Model features & prediction accuracy

The predictive model of DMSO Solubility was derived using GALAS (Global, Adjusted Locally According to Similarity) modeling methodology (please refer to [1] for more details).

Each GALAS model consists of two parts:

  • Global baseline statistical model employing binomial PLS with multiple bootstrapping using a predefined set of fragmental descriptors, that reflects general trends in the variations of the considered property.
  • Similarity-based routine that performs local correction of baseline predictions taking into account the differences between baseline and experimental values for the most similar training set compounds.


GALAS methodology also provides the basis for estimating reliability of predictions by the means of calculated Reliability Index (RI) value that takes into account the following two criteria:

  • Similarity of tested compound to the training set molecules (prediction is unreliable if no similar compounds have been found).
  • Consistence of experimental values and baseline model prediction for the most similar similar compounds from the training set (discrepant data for similar molecules, i.e. alternating DMSO soluble and insoluble compounds lead to lower RI values).

Reliability Index ranges from 0 to 1 (0 corresponds to a completely unreliable, and 1 - a highly reliable prediction) and serves as an indication whether a submitted compound falls within the Model Applicability Domain.
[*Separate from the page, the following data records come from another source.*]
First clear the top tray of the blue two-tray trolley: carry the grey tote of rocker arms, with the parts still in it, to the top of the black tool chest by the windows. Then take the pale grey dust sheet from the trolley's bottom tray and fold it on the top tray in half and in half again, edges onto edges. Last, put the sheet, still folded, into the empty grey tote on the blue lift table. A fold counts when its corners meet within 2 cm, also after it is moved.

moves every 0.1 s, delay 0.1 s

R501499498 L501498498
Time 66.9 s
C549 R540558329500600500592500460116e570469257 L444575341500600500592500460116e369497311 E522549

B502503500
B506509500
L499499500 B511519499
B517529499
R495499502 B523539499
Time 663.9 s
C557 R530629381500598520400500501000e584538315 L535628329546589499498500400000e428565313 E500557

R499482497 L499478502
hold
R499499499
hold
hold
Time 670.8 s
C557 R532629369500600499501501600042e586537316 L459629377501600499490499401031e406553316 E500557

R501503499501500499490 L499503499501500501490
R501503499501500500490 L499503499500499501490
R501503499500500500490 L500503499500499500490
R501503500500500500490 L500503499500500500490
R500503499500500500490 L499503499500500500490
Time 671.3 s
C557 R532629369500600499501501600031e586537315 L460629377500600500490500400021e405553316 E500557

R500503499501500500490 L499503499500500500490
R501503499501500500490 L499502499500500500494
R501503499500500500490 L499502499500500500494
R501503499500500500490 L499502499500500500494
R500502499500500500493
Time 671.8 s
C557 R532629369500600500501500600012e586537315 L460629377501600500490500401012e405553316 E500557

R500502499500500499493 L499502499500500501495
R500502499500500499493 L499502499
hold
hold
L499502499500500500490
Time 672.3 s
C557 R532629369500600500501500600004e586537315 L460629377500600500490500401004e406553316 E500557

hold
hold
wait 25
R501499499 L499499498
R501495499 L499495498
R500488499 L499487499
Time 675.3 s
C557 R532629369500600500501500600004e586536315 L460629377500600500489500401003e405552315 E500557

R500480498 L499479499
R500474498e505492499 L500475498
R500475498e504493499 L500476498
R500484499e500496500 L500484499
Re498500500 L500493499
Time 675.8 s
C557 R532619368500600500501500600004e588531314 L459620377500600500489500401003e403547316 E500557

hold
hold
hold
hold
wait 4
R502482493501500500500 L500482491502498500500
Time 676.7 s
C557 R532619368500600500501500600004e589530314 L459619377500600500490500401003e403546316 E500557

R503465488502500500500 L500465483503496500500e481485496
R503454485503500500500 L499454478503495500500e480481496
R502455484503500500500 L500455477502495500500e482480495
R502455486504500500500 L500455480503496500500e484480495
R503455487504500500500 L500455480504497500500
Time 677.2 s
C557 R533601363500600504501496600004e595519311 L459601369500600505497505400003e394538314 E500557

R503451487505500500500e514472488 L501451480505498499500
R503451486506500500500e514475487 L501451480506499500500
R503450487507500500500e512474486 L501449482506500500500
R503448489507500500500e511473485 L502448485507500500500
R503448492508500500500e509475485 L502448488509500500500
Compounds obtaining predictions RI < 0.3 are considered outside of the Applicability Domain of the model.

A key feature of described DMSO Solubility predictor is Trainability. 'Trainable model' methodology addresses the issue of the chemical space of ‘in-house’ libraries being considerably wider than that of publicly available data which results in limited applicability of most third-party QSARs for analysis of ‘in-house’ data. The ‘Training engine‘ makes appropriate corrections for systematic deviations produced by the baseline QSAR model based on analysis of similar compounds from the experimental data library. Expansion of this Self-training Library with user-defined experimental data for new compounds leads to instant improvement of prediction accuracy for the respective compound classes. Furthermore, baseline model only classifies compounds as DMSO soluble or insoluble according to a single threshold value (20 mM). Training the model with 'in-house' data representing different criteria for assignment of solubility categories allows adapting it to the particular classification scheme preferred in your company.

The model was validated using a test set containing 6,679 compounds that were not used in model development (30% of all data). Overall accuracy of predictions for compounds within model Applicability Domain (indicated by acceptable Reliability Index values: RI > 0.3) was 84%. The histogram below illustrates the relationship between statistical characteristics of model predictivity (sensitivity - detection of soluble compounds, specificity - detection of insoluble compounds and overall prediction accuracy) and reliability quantified by RI values. Percentage of correct predictions for both DMSO soluble and insoluble compounds clearly correlates with estimated Reliability Indices - all parameters steadily improve with increasing RI and reaches very high levels (sensitivity > 90%, specificity > 80%) when predictions of at least moderate reliability (RI > 0.6) are considered. the rightmost bars show the respective statistical parameters for the entire test set excluding only unreliable predictions. As discussed above, predictions that are not reliable, may be improved by addition of experimental data for a few similar compounds to the model Self-training Library.

Relationship between accuracy and Reliability of DMSO solubility predictions.